There’s a slightly worrisome pause—as though Laurel is unsure if he’s capable of lightheartedness—until she transmits more of the wonderfully infectious laughter that has him revved up again when Amanda comes back on the line.
“I’m alone now,” Amanda says, and they quickly slip into the easy intimacy that’s characterized the many calls exchanged since she left the States. With minimal preamble, he fills her in on what Brownie Yates had to say and she responds exactly as he hoped she would—with a premise he hadn’t yet considered
She offers her version of network theory, positing that if a link has been forged between Cliff Grant and Sid Kaplan via the porn connection, and another link created between Gibby Lester and Kaplan by way of the drug match, then a join between Lester and Grant can’t be more than a few steps away.
“But it’s hard to imagine you—we—are alone in thinking these homicides are related. Some cop somewhere has to be working that angle, and will have to go on working it until
somebody
steps forward with info that’ll tie it all together. Don’t you think?”
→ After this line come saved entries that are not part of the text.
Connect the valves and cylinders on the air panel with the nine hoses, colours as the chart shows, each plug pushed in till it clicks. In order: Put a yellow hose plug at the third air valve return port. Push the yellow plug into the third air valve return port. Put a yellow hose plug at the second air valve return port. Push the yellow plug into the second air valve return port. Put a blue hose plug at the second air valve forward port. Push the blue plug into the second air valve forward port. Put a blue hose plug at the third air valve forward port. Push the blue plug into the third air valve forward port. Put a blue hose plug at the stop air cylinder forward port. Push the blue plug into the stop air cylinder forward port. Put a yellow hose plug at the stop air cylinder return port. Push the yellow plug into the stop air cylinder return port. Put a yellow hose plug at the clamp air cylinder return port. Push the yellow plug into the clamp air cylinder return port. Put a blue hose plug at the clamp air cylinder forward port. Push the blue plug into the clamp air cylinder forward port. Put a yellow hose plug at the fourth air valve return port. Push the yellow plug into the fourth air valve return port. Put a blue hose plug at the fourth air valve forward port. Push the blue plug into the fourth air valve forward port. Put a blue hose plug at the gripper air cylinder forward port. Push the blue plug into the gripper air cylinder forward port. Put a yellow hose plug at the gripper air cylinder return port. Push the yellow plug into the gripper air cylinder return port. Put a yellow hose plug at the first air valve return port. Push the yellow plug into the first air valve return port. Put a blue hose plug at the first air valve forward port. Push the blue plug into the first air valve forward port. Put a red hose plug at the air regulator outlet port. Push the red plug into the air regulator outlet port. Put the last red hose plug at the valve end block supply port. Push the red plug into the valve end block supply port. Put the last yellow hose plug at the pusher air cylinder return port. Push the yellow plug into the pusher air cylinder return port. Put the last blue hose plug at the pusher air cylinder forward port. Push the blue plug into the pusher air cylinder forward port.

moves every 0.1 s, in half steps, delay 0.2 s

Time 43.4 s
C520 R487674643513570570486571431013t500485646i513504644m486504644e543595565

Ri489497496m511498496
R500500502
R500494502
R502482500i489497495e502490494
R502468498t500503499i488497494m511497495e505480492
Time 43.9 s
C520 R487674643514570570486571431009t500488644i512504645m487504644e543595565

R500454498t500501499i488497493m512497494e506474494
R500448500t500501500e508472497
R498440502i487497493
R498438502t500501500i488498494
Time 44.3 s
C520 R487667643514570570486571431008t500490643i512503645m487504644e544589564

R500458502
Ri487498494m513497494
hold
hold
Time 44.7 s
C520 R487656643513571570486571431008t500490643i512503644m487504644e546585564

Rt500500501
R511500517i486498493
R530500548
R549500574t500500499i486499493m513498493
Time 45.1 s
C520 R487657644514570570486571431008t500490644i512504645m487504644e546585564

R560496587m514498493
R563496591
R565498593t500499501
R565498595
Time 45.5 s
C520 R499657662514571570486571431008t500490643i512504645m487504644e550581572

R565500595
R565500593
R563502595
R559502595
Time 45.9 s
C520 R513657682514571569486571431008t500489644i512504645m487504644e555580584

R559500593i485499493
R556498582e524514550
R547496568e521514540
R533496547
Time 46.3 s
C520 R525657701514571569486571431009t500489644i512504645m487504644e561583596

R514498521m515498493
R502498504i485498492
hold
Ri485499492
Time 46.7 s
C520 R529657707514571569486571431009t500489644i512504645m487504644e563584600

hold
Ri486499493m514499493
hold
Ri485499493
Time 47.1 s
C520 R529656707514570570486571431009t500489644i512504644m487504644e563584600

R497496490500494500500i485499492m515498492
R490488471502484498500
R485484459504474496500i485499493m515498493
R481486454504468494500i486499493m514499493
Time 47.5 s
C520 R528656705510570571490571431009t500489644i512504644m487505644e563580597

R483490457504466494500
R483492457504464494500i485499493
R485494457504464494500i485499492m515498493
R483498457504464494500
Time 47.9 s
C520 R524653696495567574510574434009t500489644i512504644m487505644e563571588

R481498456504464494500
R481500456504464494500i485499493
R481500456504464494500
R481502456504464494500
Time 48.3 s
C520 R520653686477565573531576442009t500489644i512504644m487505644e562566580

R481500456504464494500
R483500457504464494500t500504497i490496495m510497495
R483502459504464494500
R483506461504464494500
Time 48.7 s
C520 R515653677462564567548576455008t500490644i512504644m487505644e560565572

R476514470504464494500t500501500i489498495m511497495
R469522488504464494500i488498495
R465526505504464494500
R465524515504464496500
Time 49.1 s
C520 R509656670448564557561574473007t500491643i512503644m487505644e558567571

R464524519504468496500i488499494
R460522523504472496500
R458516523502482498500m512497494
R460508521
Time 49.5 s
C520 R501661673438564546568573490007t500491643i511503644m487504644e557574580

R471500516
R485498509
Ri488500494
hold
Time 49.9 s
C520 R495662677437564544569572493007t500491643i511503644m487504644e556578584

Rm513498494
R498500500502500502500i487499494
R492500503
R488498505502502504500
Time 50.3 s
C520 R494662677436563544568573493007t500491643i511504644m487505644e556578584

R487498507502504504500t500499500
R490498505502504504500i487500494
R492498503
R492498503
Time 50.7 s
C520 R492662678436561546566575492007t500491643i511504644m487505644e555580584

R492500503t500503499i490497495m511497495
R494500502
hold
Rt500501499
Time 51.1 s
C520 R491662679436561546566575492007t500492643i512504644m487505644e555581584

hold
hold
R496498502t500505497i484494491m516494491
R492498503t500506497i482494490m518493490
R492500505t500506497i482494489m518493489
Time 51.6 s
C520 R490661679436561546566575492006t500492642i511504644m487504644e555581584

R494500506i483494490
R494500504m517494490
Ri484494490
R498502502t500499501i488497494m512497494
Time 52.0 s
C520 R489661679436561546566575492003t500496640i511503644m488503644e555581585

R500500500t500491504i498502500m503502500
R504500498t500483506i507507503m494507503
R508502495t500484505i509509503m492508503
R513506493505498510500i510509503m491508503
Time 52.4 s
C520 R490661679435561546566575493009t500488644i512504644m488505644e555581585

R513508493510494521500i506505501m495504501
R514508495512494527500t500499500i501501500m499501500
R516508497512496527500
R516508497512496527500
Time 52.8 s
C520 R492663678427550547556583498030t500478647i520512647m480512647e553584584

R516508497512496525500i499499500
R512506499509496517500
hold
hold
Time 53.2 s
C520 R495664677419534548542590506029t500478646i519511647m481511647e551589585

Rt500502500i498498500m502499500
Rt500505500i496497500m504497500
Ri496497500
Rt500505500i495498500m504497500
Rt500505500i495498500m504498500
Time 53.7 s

Can this be the slip of a girl who was having a crisis of confidence only five days ago? In the privacy of his kitchen, Nate cracks an indulgent smile and voices his agreement. He switches to another topic—one less apt to offer opportunities for innuendo—and initiates a run-through of her several accomplishments to date. That uses up a quarter-hour and most of the subject matter deemed acceptable between them.
“I miss you” is what he wants to say despite her never having occupied a large enough space in his life to make that believable. He’d like to say that he feels like a castaway on a desert island, despite having privately interfaced with at least a hundred different people during the last two days alone, and mingled anonymously with hundreds more anytime he was out in public. But that wouldn’t ring true, either. Not at this stage in the game. So he says an impersonal goodbye, makes a vague promise to talk again soon, and leaves it at that.